Two (independent) in one boat

But let’s say a strong woman meets a man like her. What happens? I’ll tell you right away: by this adjective, I mean “mature”. Those who can make their own choices and decisions, to adapt in some places, and to be firm in others.

We are not talking about those who demand: “Everything will be as I said” or “I am like this and I am not going to change.” This is about something else—about the imposition of will and destructive competition in a couple. Such relationships resemble the struggle of two teenagers, although there are many adults in them.

Truly strong, mature people and their unions are rare. After all, the main family scenario in the post-Soviet space is still very different: manipulate, survive! In the USSR, everyone was brought up to be easier to manage. But you can’t manage mature people.

They understand too well what they want; you can’t force anything unnecessary on them, and their union is distinguished by the fact that neither one depends on the other. A woman, for example, can confidently say, “I don’t need this man to survive; he’s just important to me. I feel good with him, but I can be happy alone. I don’t panic at the thought that we’ll break up. Yes, it will be sad, yes, it will hurt, but it’s not the end of the world.”

IN A UNION OF STRONG PEOPLE, NEITHER PARTNER NEEDS OTHER. A WOMAN CAN SAY: “I FEEL GOOD WITH THIS MAN, BUT I CAN BE HAPPY WITHOUT HIM.

When two such people meet, each of them understands his feelings and intentions. He realizes how valuable the other is to him and openly makes it known.

This is why the “don’t call first” or “keep your partner in constant tension” patterns don’t work – they are very primitive and involve manipulation.

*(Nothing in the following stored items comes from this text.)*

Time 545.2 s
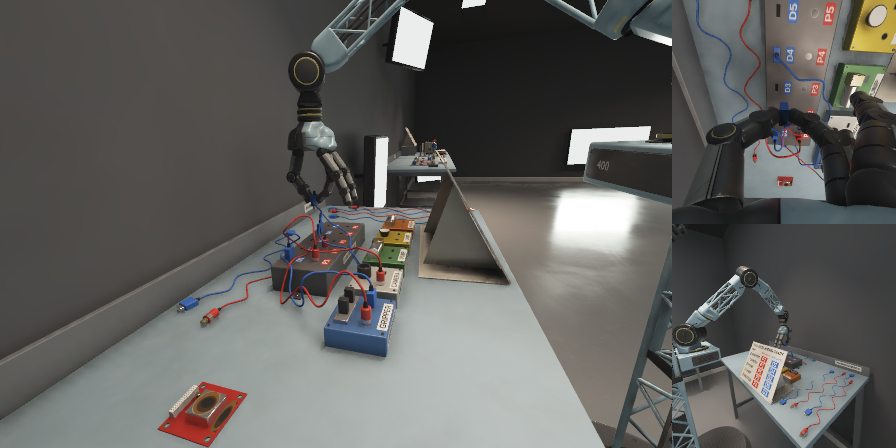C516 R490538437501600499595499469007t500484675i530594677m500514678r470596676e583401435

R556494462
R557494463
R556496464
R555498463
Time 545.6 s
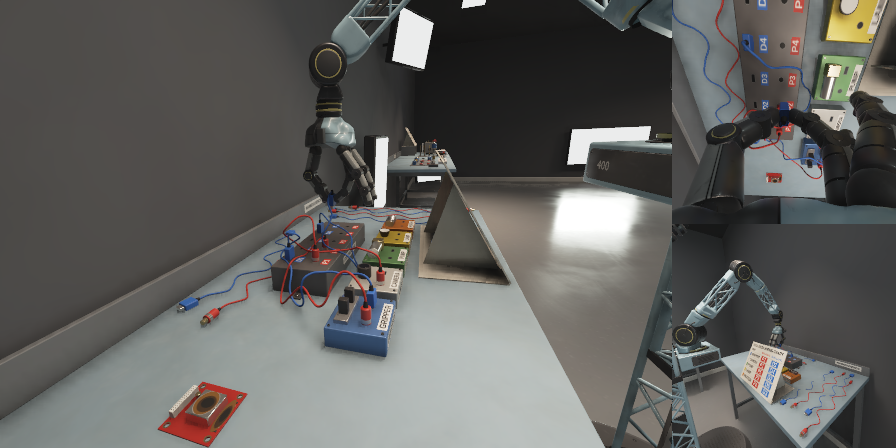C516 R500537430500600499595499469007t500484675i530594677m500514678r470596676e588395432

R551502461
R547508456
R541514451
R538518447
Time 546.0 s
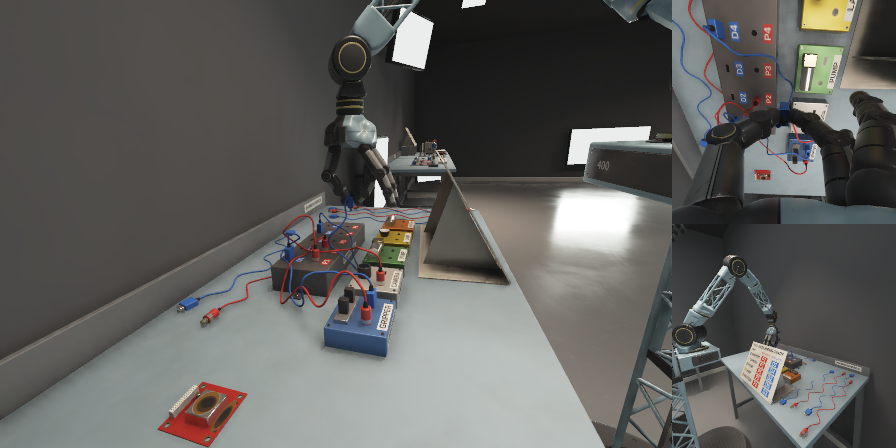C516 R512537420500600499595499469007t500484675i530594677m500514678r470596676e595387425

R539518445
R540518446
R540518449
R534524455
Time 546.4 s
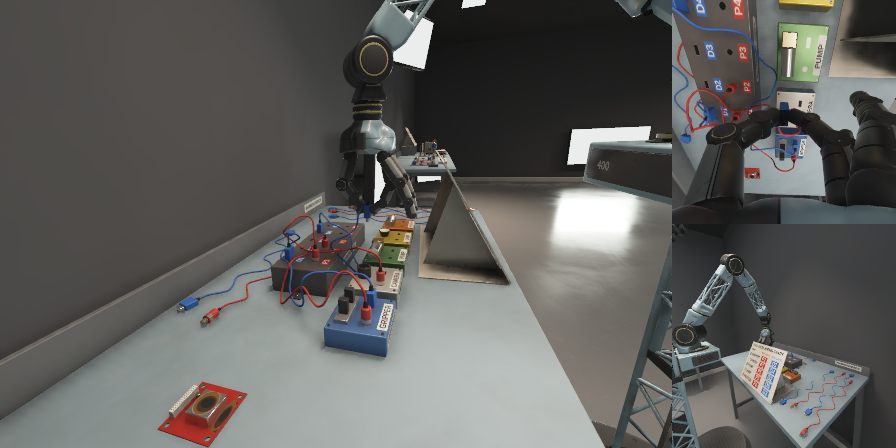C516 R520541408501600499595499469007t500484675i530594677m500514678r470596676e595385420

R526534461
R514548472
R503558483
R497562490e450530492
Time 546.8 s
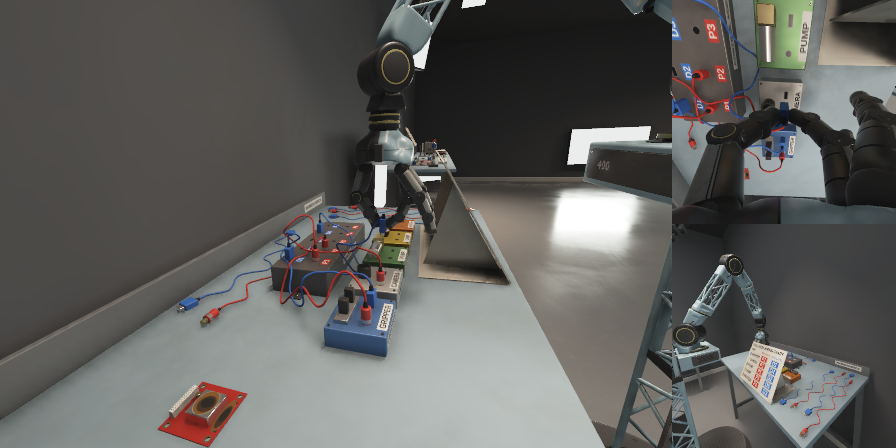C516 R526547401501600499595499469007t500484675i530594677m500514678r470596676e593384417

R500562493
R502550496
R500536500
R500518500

In conflicts, mature partners do not try to prove their point of view and make the other accept it. They recognize the value of each other’s opinion and work together to find a solution, but in extreme cases, they can split up to do what each considers right. And even if one makes a concession, this happens without compromising their values ​​and inner integrity.

A mature partnership is an agreement between two adults who have separated physically, economically, and psychologically from their parental families. They, a man and a woman, are sexually attractive to each other, interesting as individuals, and have something to share.

And, most importantly, they are able to accept the weaknesses of their loved one, not to hit them in the sore spots, not to demand conformity to their ideal. This acceptance is the key principle.

Too many love boats are wrecked by the belief, “You should be like me.” But he shouldn’t be. He’s a complete person; he doesn’t need to be improved; he’s no worse or better than you. He’s different, and that’s your strength.